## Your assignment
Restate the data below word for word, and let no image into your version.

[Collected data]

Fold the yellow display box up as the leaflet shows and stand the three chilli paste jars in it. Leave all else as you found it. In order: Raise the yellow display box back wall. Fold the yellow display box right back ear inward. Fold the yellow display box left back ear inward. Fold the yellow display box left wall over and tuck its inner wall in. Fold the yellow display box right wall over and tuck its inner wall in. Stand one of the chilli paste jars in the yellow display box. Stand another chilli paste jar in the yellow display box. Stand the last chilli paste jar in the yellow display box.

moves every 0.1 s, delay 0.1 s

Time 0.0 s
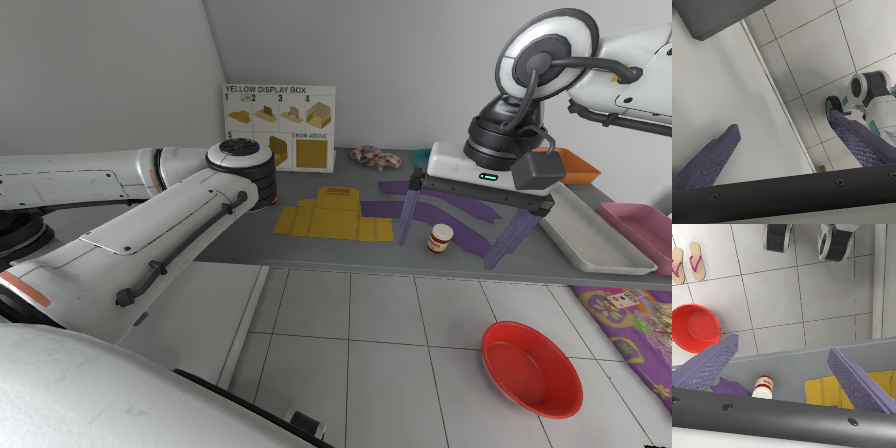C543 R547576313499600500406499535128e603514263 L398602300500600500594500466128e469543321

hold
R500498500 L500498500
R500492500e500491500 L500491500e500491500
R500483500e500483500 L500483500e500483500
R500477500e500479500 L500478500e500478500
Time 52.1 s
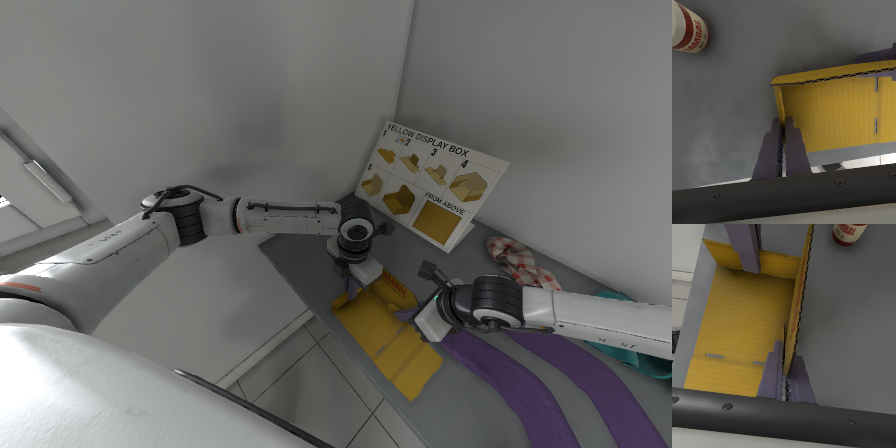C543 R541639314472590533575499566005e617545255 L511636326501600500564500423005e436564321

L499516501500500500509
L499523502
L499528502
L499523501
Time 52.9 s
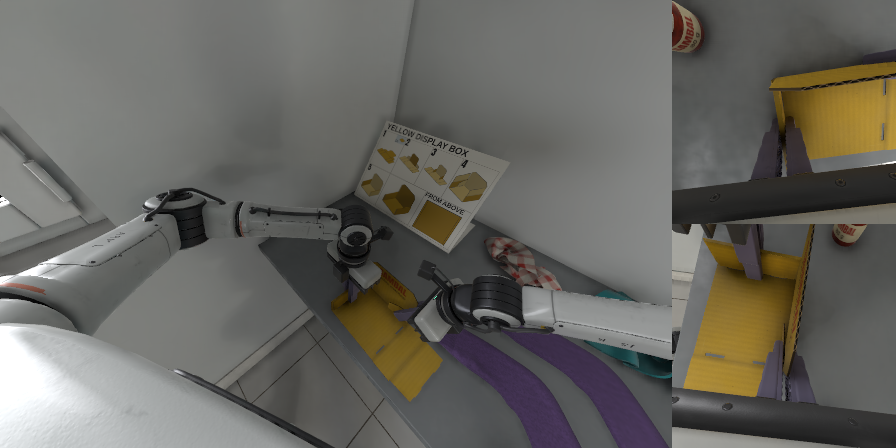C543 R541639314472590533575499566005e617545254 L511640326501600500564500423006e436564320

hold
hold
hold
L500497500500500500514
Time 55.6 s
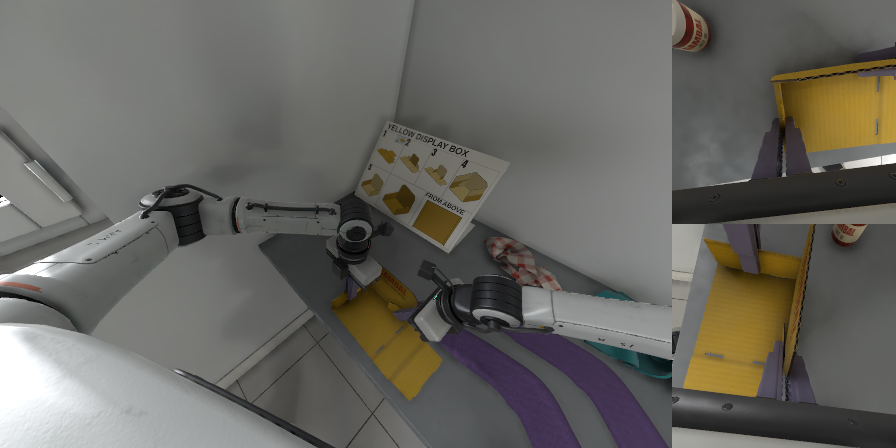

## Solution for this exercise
Fold the yellow display box up as the leaflet shows and stand the three chilli paste jars in it. Leave all else as you found it. In order: Raise the yellow display box back wall. Fold the yellow display box right back ear inward. Fold the yellow display box left back ear inward. Fold the yellow display box left wall over and tuck its inner wall in. Fold the yellow display box right wall over and tuck its inner wall in. Stand one of the chilli paste jars in the yellow display box. Stand another chilli paste jar in the yellow display box. Stand the last chilli paste jar in the yellow display box.

moves every 0.1 s, delay 0.1 s

Time 0.0 s
C543 R547576313499600500406499535128e603514263 L398602300500600500594500466128e469543321

hold
R500498500 L500498500
R500492500e500491500 L500491500e500491500
R500483500e500483500 L500483500e500483500
R500477500e500479500 L500478500e500478500
Time 52.1 s
C543 R541639314472590533575499566005e617545255 L511636326501600500564500423005e436564321

L499516501500500500509
L499523502
L499528502
L499523501
Time 52.9 s
C543 R541639314472590533575499566005e617545254 L511640326501600500564500423006e436564320

hold
hold
hold
L500497500500500500514
Time 55.6 s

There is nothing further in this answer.